Question

Can I get a breakdown line by line of the time complexity, I know it is O(NlogN) but I am trying to better understand time complexity as a whole.

Input :- N , Array[N]

                               function findSmallestPair()

                               sort the Array

                               int minimumDiff := INFINITY , A := -1 , B := -1;  

                               for(int i : 1 to N-1)

                               begin for

               currentDiff = Array[i]-Array[i-1]

               if(currentDiff < minimumDiff)

               begin if

                              A := Array[i-1];

                              B := Array[i];

                              minimumDiff = currentDiff;

                   end if

              end for

           return {A,B}; end function                      

Answer 1

Time Complexity:

function findSmallestPair()

                               sort the Array //Using standard sort method generally it takes O(nlogn) time(eg:Merge Sort)

                               int minimumDiff := INFINITY , A := -1 , B := -1; //Constant Operation O(1) time

                               for(int i : 1 to N-1) //Loop iterate from1 to n-1 ,So Time complexity O(n)
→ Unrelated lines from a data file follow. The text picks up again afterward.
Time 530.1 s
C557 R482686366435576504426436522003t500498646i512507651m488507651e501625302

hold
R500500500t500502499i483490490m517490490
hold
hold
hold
                               begin for

               currentDiff = Array[i]-Array[i-1] // Constant Operation O(1) time

               if(currentDiff < minimumDiff) //If also take constant operation time O(1)

               begin if

                              A := Array[i-1]; //O(1)

                              B := Array[i]; //O(1)

                              minimumDiff = currentDiff; //O(1)

                   end if

              end for

           return {A,B}; end function                     

So we can easily find that the maximum time complexity is O(nogn) .

If the sort line is removed from your code then the time complexity is O(n).